Build custom ping.so

The following command will build a debian image and compile the ping plugin

If you are using technique , then you can use any standard ping.so and place that into the VM. If you want to try technique (2: Send pingstatistics to Cloud Logging), then you must compile the version of ping.c i’ve attached to this repo.

If you want to use

  1. Send ping statistics to Cloud Monitoring Then simply run the docker commands below to acquire ping.so using collectd defaults

  2. Send pingstatistics to Cloud Logging Then you must compile the version of ping.c i’ve attached to this repo. To do that, edit Dockerfile and uncomment

    ADD ping.c collectd/src/ping.c
    

For both, acquire ping.so:

docker build -t docker_tmp .
docker cp `docker create docker_tmp`:collectd/.libs/ping.so .

Note, ping plugin requires liboping0 so any host were you want to run this plugin, please also install

apt-get install -y liboping0

Send ping statistics to Cloud Monitoring

In this mode, the the ping plugin’s outputs are translated by collectd and emitted to Cloud Monitoring as custom metrics.
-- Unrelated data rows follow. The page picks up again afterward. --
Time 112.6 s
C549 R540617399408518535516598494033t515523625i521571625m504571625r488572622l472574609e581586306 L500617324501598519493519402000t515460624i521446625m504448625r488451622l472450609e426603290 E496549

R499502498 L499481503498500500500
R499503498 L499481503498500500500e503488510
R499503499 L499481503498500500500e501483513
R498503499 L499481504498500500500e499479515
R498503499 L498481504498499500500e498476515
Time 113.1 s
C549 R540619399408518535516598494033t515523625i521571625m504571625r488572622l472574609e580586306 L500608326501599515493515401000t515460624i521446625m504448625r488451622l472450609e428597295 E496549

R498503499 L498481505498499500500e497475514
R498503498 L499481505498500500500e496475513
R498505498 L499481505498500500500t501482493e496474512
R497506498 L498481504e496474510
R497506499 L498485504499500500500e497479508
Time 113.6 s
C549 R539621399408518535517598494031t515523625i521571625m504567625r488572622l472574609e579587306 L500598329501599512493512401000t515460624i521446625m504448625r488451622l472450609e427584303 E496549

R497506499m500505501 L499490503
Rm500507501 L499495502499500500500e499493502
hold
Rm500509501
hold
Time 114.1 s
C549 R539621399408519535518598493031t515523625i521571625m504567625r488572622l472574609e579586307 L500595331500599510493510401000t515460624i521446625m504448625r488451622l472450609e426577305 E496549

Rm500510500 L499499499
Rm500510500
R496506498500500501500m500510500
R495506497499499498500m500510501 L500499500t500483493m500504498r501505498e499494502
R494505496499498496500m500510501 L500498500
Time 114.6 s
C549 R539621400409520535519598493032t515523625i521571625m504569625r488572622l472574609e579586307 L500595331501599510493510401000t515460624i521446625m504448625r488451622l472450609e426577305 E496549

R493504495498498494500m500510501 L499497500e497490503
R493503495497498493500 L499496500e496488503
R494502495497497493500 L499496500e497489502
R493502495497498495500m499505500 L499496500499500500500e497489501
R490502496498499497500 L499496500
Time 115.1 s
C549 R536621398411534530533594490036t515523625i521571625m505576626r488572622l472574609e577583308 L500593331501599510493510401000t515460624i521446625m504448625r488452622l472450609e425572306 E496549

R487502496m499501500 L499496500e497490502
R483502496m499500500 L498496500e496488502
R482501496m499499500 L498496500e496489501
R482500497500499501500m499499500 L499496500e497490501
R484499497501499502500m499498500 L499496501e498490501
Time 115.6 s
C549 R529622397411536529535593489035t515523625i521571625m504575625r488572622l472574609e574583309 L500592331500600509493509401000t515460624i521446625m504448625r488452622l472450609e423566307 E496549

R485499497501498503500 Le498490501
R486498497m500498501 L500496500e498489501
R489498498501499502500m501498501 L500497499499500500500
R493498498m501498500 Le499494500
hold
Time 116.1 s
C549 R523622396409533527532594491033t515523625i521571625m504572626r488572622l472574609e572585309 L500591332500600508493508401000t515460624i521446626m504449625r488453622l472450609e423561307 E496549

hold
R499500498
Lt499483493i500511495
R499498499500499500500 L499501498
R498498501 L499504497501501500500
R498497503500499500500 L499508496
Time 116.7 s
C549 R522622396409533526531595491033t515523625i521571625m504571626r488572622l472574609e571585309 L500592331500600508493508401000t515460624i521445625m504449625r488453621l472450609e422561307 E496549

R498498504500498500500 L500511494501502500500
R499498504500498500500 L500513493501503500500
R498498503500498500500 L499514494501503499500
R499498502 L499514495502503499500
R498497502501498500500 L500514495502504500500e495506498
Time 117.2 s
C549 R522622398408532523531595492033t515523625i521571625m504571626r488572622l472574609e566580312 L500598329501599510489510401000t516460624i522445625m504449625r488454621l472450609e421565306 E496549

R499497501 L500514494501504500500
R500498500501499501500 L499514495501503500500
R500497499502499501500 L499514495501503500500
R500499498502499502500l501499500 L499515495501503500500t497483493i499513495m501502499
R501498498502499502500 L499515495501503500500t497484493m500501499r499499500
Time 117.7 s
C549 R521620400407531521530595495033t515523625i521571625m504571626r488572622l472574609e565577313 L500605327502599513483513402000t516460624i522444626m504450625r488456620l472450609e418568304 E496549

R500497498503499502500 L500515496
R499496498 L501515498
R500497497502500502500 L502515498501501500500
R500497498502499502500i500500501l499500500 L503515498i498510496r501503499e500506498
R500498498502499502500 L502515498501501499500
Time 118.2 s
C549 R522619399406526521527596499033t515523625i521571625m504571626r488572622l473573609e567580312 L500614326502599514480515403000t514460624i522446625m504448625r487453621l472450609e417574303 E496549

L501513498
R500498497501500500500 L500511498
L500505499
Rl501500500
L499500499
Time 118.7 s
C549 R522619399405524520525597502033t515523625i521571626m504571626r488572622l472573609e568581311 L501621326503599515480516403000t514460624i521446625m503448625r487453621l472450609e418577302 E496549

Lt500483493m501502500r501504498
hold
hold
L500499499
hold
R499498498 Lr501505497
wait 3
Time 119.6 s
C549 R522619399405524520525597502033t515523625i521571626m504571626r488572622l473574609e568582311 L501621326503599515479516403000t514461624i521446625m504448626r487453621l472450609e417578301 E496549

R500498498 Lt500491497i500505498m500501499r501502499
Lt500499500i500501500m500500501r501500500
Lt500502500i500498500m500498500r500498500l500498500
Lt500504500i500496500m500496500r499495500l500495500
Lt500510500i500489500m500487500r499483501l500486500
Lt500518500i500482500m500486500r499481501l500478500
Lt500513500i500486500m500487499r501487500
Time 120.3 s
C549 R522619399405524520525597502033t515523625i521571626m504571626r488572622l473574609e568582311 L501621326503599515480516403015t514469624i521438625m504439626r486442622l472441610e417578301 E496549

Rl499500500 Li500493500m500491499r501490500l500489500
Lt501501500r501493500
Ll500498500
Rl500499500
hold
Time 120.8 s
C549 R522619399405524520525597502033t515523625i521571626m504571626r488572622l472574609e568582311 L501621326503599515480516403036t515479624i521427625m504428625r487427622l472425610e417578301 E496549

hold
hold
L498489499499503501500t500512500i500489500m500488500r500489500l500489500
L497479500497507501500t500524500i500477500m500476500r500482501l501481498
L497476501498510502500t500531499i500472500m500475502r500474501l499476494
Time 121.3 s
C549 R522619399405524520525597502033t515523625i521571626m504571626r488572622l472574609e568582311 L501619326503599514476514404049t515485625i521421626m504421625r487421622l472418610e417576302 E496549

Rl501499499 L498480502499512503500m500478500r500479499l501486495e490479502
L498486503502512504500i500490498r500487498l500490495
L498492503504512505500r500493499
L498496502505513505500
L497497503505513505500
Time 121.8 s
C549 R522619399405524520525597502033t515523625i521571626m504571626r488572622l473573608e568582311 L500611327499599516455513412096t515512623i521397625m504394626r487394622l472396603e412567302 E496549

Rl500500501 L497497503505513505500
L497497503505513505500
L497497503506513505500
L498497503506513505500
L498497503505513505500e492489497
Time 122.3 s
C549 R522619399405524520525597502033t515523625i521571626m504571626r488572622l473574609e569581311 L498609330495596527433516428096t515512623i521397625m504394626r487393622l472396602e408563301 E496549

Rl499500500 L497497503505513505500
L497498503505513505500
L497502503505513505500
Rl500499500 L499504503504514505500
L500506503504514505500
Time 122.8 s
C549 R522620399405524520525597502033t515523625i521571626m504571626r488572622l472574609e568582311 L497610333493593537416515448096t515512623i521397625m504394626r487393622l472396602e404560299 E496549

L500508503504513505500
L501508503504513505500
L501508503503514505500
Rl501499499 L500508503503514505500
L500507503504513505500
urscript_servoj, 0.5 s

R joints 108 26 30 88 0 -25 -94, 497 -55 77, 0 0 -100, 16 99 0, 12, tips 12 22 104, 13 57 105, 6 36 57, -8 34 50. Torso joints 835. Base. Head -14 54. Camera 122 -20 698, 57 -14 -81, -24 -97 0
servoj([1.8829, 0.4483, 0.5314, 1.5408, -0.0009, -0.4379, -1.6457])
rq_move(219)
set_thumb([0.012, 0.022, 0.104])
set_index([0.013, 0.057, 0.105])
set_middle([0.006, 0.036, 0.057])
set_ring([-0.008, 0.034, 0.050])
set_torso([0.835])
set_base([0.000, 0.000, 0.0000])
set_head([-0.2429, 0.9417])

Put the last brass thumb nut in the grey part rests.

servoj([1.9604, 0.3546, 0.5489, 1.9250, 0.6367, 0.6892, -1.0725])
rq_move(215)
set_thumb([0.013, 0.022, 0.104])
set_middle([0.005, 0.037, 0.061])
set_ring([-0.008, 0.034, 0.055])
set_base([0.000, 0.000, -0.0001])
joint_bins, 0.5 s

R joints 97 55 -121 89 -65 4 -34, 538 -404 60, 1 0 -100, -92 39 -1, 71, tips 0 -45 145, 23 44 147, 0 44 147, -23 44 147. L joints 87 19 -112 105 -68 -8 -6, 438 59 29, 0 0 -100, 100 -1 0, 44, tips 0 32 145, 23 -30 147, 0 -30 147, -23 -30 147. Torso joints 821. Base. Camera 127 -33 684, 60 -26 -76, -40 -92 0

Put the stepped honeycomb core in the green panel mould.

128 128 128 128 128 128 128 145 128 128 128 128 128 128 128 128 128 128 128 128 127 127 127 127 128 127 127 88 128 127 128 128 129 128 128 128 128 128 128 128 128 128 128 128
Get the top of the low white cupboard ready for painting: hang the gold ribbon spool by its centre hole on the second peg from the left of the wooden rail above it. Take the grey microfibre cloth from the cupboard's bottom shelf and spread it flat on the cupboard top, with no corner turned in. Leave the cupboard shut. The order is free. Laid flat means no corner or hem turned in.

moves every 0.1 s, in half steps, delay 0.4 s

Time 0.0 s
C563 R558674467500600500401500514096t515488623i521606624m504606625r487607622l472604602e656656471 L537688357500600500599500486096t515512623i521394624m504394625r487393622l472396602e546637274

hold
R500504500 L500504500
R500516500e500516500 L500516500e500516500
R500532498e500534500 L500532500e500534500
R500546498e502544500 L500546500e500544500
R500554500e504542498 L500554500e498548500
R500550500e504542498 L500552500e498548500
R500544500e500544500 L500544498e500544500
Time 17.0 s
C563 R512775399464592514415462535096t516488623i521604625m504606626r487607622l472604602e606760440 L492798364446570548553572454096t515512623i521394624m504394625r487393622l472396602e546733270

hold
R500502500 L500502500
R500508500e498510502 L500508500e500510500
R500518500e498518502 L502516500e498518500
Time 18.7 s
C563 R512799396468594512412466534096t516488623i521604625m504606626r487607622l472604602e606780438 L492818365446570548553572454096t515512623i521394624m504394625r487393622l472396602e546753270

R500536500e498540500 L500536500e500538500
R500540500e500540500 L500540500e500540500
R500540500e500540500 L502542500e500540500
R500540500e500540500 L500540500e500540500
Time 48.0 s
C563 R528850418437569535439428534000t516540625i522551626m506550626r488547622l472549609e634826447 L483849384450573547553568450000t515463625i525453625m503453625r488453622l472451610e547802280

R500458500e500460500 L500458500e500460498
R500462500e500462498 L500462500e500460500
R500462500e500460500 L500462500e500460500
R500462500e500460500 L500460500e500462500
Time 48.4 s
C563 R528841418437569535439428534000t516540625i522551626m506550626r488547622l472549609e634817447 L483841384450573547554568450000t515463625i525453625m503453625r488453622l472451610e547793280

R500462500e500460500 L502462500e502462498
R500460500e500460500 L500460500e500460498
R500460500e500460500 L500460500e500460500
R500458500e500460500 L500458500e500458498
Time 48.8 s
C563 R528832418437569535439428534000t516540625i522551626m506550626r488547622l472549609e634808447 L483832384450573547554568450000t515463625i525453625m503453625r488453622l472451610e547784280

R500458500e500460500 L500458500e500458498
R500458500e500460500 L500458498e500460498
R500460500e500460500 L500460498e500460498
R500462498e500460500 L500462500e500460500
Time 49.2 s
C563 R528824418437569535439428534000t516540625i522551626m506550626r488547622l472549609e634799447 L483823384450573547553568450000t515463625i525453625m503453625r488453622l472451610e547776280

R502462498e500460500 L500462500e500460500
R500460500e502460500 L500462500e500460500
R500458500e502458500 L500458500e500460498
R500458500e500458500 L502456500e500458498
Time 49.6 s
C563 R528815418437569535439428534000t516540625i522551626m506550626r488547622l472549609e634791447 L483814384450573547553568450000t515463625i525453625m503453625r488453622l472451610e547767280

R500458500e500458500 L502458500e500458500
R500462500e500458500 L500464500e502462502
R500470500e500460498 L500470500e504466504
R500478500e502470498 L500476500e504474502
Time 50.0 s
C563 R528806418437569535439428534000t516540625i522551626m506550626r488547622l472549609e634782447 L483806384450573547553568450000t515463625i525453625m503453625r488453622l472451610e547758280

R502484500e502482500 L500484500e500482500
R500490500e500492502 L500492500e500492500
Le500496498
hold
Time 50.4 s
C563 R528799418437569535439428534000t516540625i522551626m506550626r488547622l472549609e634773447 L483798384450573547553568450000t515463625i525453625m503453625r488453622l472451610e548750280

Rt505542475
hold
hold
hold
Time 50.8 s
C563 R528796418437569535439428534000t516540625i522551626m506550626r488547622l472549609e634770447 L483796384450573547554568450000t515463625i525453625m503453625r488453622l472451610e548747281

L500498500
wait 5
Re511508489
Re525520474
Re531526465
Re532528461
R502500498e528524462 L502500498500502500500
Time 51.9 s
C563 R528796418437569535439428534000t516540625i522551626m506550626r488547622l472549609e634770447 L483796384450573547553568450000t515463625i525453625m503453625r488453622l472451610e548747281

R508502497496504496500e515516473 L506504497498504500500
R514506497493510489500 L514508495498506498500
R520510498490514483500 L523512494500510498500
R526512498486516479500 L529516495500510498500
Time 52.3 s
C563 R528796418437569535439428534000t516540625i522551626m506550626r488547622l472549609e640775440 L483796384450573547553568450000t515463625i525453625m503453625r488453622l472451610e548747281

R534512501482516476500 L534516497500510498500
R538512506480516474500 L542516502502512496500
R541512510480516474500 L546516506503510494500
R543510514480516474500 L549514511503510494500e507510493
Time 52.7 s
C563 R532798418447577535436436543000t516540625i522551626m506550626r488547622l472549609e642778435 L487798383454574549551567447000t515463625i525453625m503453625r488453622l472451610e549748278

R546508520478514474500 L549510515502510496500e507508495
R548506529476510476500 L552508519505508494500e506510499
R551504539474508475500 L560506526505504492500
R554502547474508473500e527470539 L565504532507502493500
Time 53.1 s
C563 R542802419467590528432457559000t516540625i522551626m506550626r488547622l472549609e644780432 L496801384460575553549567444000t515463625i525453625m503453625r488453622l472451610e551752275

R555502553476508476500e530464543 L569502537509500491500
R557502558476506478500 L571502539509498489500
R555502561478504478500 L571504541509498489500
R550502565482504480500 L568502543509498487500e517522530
This is the more standard way to emit metrics to GCP. The sample in Stackdriver is showng below for custom.googleapis.com/ping/ping_stdev metric for a given instance source and no filters on destination.

images/ping_stackdriver.png

The sample configuration for this is included in the deployment manager script that is also included in this repo. Essentially, its just a matter of setting up a collectd filter.

          LoadPlugin ping
          <Plugin ping>
            Host "instance-1"
            Host "instance-2"
            Host "www.googleapis.com"
          </Plugin>

          LoadPlugin match_regex
          LoadPlugin target_set
          LoadPlugin target_replace

          PreCacheChain "PreCache"
          <Chain "PreCache">
            <Rule "jump_to_custom_metrics_from_ping">
              <Match regex>
                Plugin "^ping$"
              </Match>
              <Target "jump">
                Chain "PreCache_ping"
              </Target>
            </Rule>
          </Chain>

          <Chain "PreCache_ping">
            <Rule "rewrite_ping_drop_rate">
              <Match regex>
                Plugin "^ping$"
                Type "^ping_droprate$"
              </Match>

              <Target "set">
                MetaData "stackdriver_metric_type" "custom.googleapis.com/ping/ping_droprate"
                MetaData "label:to" "%{type_instance}"
              </Target>
            </Rule>

            <Rule "rewrite_ping">
              <Match regex>
                Plugin "^ping$"
                Type "^ping$"
              </Match>

              <Target "set">
                MetaData "stackdriver_metric_type" "custom.googleapis.com/ping/ping"
                MetaData "label:to" "%{type_instance}"
              </Target>
            </Rule>

            <Rule "rewrite_ping_stddev">
              <Match regex>
                Plugin "^ping$"
                Type "^ping_stddev$"
              </Match>

              <Target "set">
                MetaData "stackdriver_metric_type" "custom.googleapis.com/ping/ping_stddev"
                MetaData "label:to" "%{type_instance}"
              </Target>
            </Rule>  

            <Rule "go_back">
              Target "return"
            </Rule>
          </Chain>

As mentioned earlier, you must install libping0 on any host were you setup the ping plugin

Send ping statistics to Cloud Logging

This technique is just for demonstration as it utilizes a modification to ping plugin to emit its metrics as log lines and not statistics.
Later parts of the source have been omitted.